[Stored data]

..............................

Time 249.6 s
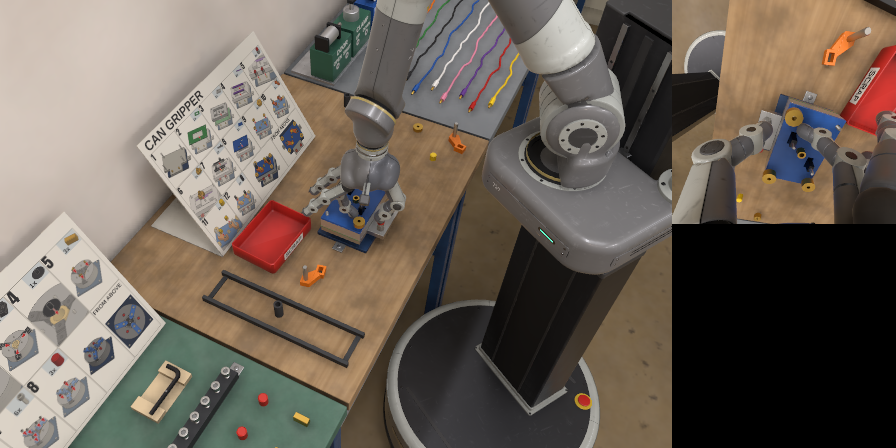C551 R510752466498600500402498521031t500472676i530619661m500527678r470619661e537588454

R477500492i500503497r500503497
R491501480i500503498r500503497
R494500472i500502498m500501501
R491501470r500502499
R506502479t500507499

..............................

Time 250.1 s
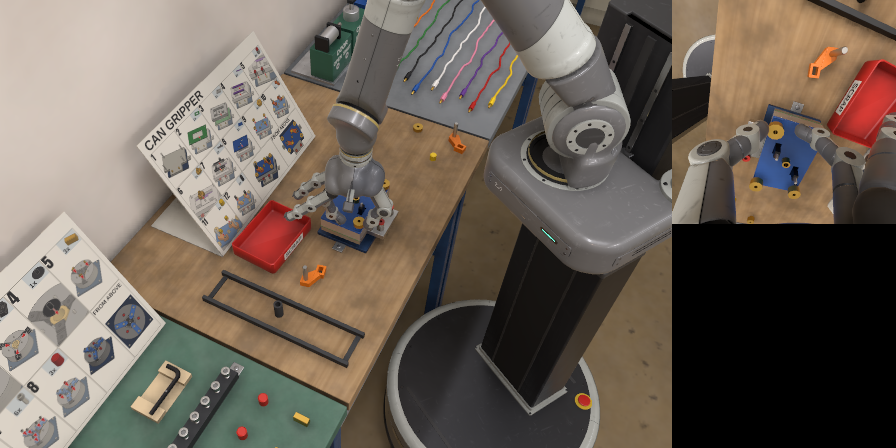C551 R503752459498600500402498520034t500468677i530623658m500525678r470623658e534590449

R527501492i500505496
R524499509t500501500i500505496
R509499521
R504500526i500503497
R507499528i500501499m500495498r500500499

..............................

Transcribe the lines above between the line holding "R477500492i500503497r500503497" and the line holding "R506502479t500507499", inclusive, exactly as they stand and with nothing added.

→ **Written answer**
R477500492i500503497r500503497
R491501480i500503498r500503497
R494500472i500502498m500501501
R491501470r500502499
R506502479t500507499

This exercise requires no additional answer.